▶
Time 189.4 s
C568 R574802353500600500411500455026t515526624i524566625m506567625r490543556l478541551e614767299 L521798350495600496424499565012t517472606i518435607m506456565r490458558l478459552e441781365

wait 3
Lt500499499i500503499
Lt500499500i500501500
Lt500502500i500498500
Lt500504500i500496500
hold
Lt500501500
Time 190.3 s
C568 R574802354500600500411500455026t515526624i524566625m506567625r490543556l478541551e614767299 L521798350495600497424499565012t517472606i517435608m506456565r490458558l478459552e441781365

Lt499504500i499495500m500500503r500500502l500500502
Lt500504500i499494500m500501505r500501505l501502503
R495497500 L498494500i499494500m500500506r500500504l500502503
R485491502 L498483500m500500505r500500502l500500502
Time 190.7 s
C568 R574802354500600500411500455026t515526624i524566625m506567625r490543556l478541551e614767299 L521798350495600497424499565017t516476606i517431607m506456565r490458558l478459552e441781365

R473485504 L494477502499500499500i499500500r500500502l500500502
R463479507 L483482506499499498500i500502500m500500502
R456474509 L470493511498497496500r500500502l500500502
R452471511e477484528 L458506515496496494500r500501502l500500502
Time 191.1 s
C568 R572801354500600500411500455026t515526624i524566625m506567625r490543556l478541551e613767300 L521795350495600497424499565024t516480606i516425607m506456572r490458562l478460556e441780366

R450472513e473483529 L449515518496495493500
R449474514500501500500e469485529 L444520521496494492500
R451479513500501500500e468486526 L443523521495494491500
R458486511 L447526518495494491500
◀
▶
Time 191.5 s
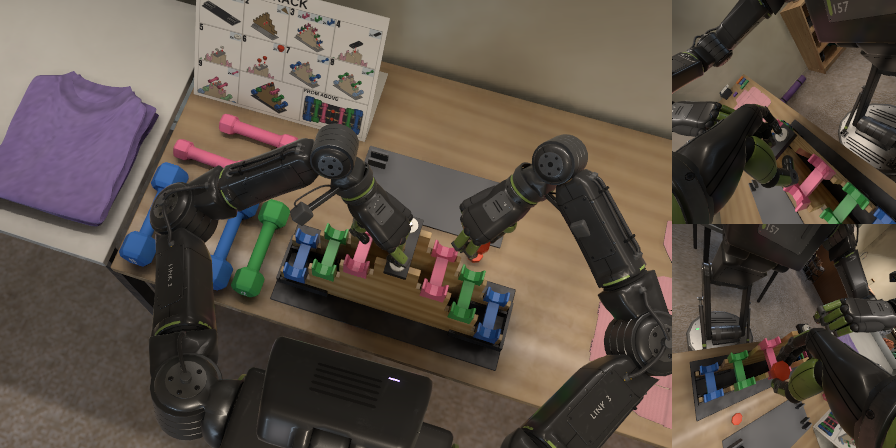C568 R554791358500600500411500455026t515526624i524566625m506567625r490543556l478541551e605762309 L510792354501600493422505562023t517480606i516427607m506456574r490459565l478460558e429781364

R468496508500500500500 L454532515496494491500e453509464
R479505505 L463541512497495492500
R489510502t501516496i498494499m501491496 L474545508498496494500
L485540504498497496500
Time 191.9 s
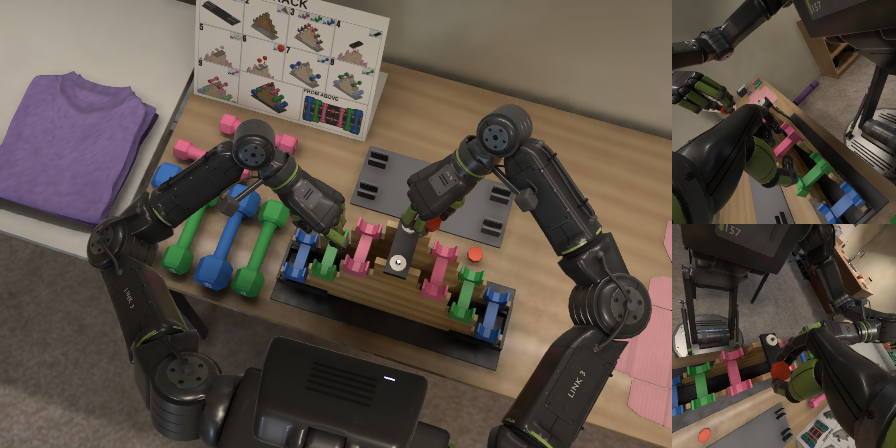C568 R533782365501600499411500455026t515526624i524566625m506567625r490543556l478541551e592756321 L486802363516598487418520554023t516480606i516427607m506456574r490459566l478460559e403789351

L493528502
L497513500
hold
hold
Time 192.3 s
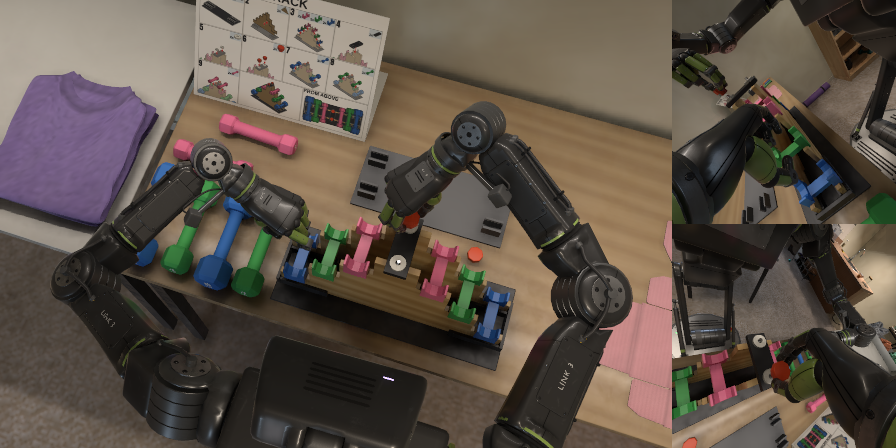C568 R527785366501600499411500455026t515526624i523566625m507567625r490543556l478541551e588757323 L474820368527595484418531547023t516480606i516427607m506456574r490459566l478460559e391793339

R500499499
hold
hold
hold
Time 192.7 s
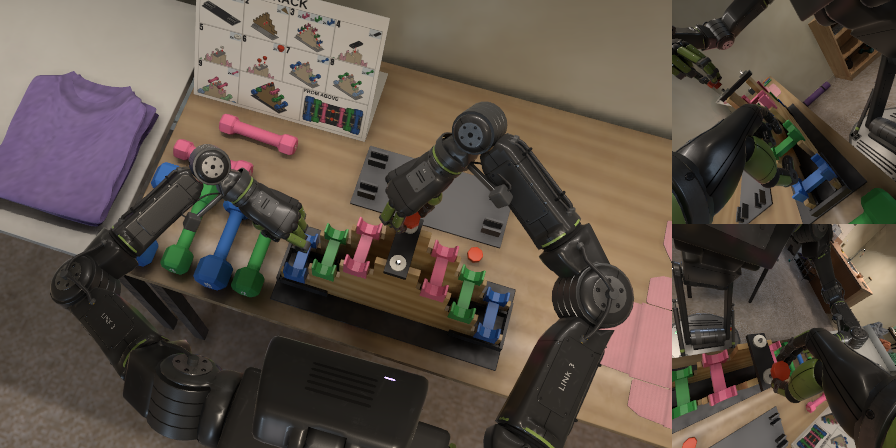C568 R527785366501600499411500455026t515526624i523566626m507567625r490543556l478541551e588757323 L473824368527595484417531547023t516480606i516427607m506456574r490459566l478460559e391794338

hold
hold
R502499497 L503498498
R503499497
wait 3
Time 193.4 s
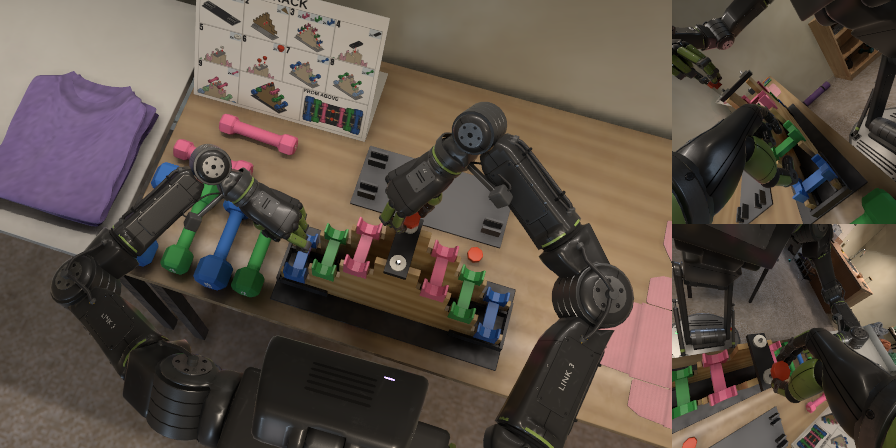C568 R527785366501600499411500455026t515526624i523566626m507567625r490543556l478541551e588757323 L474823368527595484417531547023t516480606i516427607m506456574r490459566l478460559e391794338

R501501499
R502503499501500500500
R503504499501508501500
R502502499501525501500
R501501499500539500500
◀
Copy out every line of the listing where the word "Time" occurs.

Time 189.4 s
Time 190.3 s
Time 190.7 s
Time 191.1 s
Time 191.5 s
Time 191.9 s
Time 192.3 s
Time 192.7 s
Time 193.4 s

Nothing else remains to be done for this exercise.